Für nach Deutschland entsandte Arbeitnehmer gelten das AEntG sowie die Regelungen der europäischen Entsenderichtlinie 96/71/EG. Nach der Richtlinie liegt eine Entsendung unter anderem dann vor, wenn ein Unternehmen mit Sitz in einem Mitgliedstaat Arbeitnehmer in seinem Namen und unter seiner Leitung in einen anderen Mitgliedstaat im Rahmen eines Vertrages entsendet, der zwischen dem Unternehmen und einem Dienstleistungsempfänger geschlossen wurde, sofern zwischen dem Unternehmen und dem Arbeitnehmer für die Dauer der Entsendung ein Arbeitsverhältnis besteht. Danach handelt es sich nur dann um Entsendungsfälle, wenn die Mitarbeiter nicht gerade für die Tätigkeit im Ausland eingestellt werden. Das auf das Entsende- Arbeitsverhältnis anwendbare Recht (Vertragsstatut) ist nach Art. 8 Rom-I-VO grundsätzlich dasjenige des Entsendestaates. Die Entsenderichtlinie lässt dieses Vertragsstatut grundsätzlich unberührt. Sie qualifiziert allerdings den harten Kern der Arbeits- und Beschäftigungsbedingungen als Eingriffsnormen im Sinne des Art. 9 Abs. 1 Rom-I-VO. Die Verpflichtung zur Zahlung des deutschen gesetzlichen Mindestlohns nach § 20 MiLoG ist eine solche Eingriffsnorm i. S. d. Art. 9 Abs. 1 Rom-I-VO, die unabhängig von dem Vertragsstatut anwendbar ist. Der gesetzlichen Mindestlohn gilt damit auch für ausländische Arbeitgeber, wenn sie Arbeitnehmer nach Deutschland entsenden.
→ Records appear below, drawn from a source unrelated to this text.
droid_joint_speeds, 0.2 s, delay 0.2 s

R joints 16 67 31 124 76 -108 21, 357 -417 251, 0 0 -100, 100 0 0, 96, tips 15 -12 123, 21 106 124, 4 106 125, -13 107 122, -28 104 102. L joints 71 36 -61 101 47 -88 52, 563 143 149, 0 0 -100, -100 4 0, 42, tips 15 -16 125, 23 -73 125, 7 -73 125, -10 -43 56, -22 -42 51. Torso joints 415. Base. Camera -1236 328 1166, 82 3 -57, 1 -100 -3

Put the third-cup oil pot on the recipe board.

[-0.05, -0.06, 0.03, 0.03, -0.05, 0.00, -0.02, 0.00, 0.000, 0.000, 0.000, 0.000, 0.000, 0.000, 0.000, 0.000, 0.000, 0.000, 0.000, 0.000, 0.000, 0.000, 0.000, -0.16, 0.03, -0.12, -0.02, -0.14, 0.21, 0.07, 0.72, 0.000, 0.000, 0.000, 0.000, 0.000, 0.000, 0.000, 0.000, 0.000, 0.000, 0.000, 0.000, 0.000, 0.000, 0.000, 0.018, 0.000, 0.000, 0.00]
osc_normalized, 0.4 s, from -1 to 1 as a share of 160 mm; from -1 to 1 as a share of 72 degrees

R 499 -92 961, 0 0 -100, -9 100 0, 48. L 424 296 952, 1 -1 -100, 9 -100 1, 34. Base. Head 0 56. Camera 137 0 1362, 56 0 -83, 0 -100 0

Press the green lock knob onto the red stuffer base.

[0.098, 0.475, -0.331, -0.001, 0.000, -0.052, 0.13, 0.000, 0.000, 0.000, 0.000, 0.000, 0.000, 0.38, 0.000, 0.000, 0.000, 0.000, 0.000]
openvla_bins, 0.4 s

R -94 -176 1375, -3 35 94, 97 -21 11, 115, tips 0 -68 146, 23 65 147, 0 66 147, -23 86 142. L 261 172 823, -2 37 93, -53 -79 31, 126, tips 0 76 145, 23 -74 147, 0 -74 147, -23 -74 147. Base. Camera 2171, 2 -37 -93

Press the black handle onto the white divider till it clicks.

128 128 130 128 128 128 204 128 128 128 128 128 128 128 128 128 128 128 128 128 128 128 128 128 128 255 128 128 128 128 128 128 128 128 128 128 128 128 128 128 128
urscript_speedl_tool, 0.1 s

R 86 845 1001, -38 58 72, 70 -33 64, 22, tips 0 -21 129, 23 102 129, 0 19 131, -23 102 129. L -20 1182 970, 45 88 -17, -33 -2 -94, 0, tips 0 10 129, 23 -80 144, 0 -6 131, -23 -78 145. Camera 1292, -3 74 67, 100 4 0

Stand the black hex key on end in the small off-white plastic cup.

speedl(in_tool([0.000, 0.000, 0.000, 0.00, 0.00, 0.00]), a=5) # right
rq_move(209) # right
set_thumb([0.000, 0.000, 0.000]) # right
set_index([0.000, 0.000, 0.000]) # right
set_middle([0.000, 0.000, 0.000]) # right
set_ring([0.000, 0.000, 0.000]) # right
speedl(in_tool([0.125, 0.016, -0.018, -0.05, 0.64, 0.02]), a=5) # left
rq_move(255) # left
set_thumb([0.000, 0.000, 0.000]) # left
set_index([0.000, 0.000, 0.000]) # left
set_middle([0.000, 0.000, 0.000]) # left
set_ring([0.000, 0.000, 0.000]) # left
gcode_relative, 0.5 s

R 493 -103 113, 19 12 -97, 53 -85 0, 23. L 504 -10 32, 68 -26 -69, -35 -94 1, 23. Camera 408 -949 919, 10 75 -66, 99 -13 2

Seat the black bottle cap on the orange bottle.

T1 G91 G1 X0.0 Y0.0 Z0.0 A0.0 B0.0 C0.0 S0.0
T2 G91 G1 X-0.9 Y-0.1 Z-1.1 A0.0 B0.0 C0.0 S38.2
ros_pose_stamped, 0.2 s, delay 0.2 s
Es entspricht der ständigen Rechtsprechung des BAG, dass die Klägerin nicht nur für Vollarbeit, sondern auch für geleisteten Bereitschaftsdienst einen Anspruch auf Mindestlohn hatte (BAG, Urt. v. 11.10.2017 5 AZR 591/16). Die Darlegung der Arbeitszeit folgt dabei den allgemeinen Grundsätzen. Danach ist zunächst die Klägerin dafür darlegungs- und beweispflichtig, dass der Arbeitgeber die - über die formal vereinbarte Arbeitszeit hinausgehenden - Arbeitsstunden veranlasst hat oder sie ihm zumindest zuzurechnen sind (BAG, Urt. v. 10.4.2013 5 AZR 122/12). Dies war hier naheliegend, da in den zugrunde liegenden Dienstleistungsverträgen eine 24-Stunden-Betreuung zugesagt wird. Da die Pflegekräfte im Haushalt der pflegebedürftigen Person häufig rund um die Uhr einsatzbereit sein müssen, damit sie auf Rufen der zu betreuenden Personen dieser - etwa zum Gang auf die Toilette -Hilfe leisten können, dürfte auch ein 24-Stunden-Arbeitstag nicht selten sein. Nach Einschätzung des BAG hatte die Vorinstanz aber im Rahmen der Beweiswürdigung den Tatsachenvortrag der Parteien nicht ausreichend berücksichtigt.
Das vorliegende Urteil ist richtungsweisend für die Ausgestaltung der Betreuung durch ausländische Pflegekräfte in deutschen Privathaushalten. Neben dem allgemeinen gesetzlichen Mindestlohn können dabei auch Branchenmindestlöhne einschlägig sein wie etwa der nach § 11 AEntG in der 2. Pflegearbeitsbedingungen- Verordnung vom 27.11.2014 festgesetzte Pflegemindestlohn.
Die Entscheidungsbesprechung ist zur Veröffenltichung vorgesehen in der Oktoberausgabe der Zeitschrift Arbeit und Arbeitsrecht 2022.